Al-Kateb Hussam, Bähring Sylvia, Hoffmann Katrin, Strauch Konstantin, Busjahn Andreas, Nürnberg Gudrun, Jouma Muhidien, Bautz Eckehard K F, Dresel Hans A, Luft Friedrich C
Franz Volhard Clinic and Max Delbrück Center for Molecular Medicine, Medical Faculty of the Charité, Humboldt University of Berlin, Germany.
Circ Res. 2002 May 17;90(9):951-8. doi: 10.1161/01.res.0000018002.43041.08.

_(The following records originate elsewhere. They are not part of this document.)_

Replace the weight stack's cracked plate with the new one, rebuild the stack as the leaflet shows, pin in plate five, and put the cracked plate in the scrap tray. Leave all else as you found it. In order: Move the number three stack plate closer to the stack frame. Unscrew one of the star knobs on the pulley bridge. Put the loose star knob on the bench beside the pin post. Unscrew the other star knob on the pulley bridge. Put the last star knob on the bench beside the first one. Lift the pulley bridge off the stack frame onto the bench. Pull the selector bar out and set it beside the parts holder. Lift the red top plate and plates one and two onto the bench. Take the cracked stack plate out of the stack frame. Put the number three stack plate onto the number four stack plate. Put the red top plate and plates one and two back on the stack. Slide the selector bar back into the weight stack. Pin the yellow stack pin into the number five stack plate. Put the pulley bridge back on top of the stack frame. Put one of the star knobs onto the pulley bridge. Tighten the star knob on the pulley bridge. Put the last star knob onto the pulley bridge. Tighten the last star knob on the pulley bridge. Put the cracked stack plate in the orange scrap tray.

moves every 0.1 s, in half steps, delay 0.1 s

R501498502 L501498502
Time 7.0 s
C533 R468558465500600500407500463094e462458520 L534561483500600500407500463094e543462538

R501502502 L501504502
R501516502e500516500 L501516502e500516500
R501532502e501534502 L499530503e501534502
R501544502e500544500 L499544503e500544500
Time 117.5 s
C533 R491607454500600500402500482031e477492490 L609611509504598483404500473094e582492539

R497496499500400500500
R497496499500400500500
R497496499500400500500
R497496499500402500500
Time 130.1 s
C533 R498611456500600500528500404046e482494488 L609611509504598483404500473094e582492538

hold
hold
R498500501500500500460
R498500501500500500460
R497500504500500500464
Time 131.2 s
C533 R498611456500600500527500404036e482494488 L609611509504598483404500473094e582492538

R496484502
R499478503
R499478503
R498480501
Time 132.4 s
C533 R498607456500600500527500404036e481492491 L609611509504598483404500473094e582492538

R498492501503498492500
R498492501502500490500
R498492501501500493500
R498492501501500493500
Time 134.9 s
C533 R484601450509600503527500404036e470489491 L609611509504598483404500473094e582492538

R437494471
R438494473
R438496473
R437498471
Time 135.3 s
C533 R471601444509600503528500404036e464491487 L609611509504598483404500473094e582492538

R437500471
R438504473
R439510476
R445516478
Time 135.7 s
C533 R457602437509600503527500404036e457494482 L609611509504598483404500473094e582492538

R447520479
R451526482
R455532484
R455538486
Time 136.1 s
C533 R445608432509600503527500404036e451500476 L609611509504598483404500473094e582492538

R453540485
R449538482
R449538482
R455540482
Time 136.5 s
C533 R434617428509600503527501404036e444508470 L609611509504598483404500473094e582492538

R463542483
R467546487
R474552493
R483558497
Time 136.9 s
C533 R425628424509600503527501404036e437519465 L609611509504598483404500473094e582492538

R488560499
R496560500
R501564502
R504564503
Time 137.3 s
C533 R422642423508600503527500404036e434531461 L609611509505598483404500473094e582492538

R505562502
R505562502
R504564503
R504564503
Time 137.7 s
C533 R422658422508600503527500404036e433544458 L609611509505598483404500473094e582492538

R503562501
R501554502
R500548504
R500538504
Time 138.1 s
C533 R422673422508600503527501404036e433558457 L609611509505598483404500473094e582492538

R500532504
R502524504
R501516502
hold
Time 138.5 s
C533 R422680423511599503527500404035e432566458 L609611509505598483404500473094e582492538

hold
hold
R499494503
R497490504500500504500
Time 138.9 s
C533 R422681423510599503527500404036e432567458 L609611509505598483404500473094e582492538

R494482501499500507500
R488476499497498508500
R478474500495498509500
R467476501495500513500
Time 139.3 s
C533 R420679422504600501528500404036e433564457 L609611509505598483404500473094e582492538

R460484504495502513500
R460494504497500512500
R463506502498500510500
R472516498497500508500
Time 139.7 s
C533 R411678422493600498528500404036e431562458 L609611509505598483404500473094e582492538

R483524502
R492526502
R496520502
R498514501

We studied a Syrian family with 3 children who had low-density lipoprotein cholesterol (LDL) concentrations of 13.3, 12.2, and 8.6 mmol/L, respectively. Three other siblings and the parents all had LDL values <4.52 mmol/L, suggesting an autosomal-recessive mode of inheritance. The extended pedigree had 66 additional persons with normal LDL values. A genome-wide scan in the core family with 427 markers showed support for linkage on both chromosomes 1 and 13. Markers on chromosome 1 revealed a 3.07 multipoint LOD score between 1p36.1-p35, an 18-cM interval. Surprisingly, we also found linkage to 13q22-q32, a 14-cM interval, with a 3.08 LOD score. We had identified this locus earlier as containing a gene strongly influencing LDL in another Arab family with autosomal-dominant familial hypercholesterolemia and in normal dizygotic twins. We found evidence for an interaction between these loci. We next genotyped our twin panel and confirmed linkage of the 1p36.1-p35 locus to LDL (P<0.002) in this normal population. Elucidation of ARH, the LDL receptor adaptor protein at chromosome 1p35, caused us to sequence that gene. We first identified the genomic structure of ARH gene and then sequenced the gene in our family. We found an intron 1 acceptor splice-site mutation. This mutation was not found in any other family members, in 31 nonrelated Syrian persons, or in 30 Germans. Our results underscore the importance of ARH on chromosome 1 and the chromosome 13q locus to LDL, not only in families with unusual illnesses, but also to the general population.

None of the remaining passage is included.